Non-Technical Summary:
Improving children’s health is an important public policy issue. Not only is child health important in its own right, as health is a powerful determinant of individuals’ well-being, but an individual’s start in life can also have long-lasting effects into adulthood. Children’s health affects health later in life, and it is also connected with an individual’s cognitive skills. Health can thus ultimately impact on educational outcomes, occupational choices, and future income.
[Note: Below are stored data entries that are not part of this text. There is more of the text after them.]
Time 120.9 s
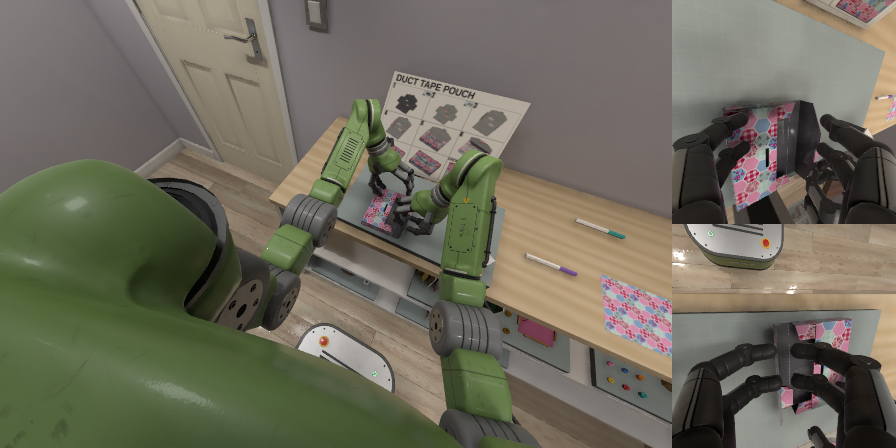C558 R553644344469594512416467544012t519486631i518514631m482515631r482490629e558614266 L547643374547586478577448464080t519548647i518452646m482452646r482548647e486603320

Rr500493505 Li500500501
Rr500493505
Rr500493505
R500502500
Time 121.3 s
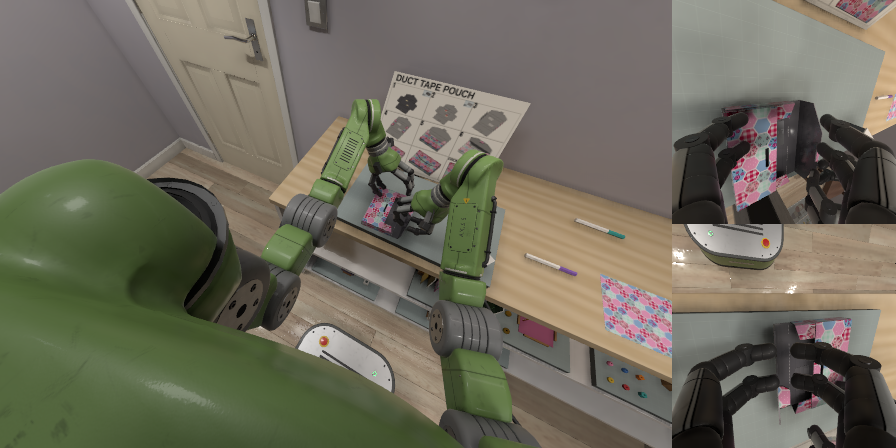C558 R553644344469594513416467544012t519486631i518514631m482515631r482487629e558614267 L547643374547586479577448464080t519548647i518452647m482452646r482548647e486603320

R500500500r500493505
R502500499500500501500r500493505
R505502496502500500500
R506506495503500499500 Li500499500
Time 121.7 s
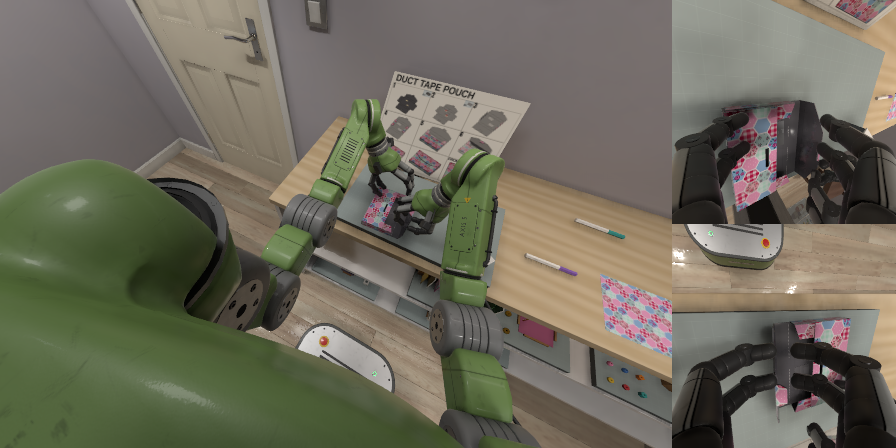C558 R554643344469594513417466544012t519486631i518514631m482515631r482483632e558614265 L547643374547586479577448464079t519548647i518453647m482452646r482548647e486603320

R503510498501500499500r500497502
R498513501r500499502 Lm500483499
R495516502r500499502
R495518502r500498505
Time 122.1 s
The provision of parental leave schemes may impact on children’s health in mainly three ways. First, the infant gets to spend more time with the mother or father instead of other informal or formal carers. This might have positive or negative effects, depending on whether the mother or father can care for their child better than other carers can. Second, parental leave rights might decrease stress levels of parents, if increased income security and job safety alleviates parent’s worries about their future career or ability to provide for their family. If that is the case, the quality of the time the infant spends with the parents may improve (independent of changes in quantity) with parental leave rights. And third, parental leave rights may facilitate prolonged breastfeeding. Breastfeeding seems to be associated with substantially improved health outcomes, and the World Health Organization recommends breastfeeding as the sole source of nutrition for 6 months.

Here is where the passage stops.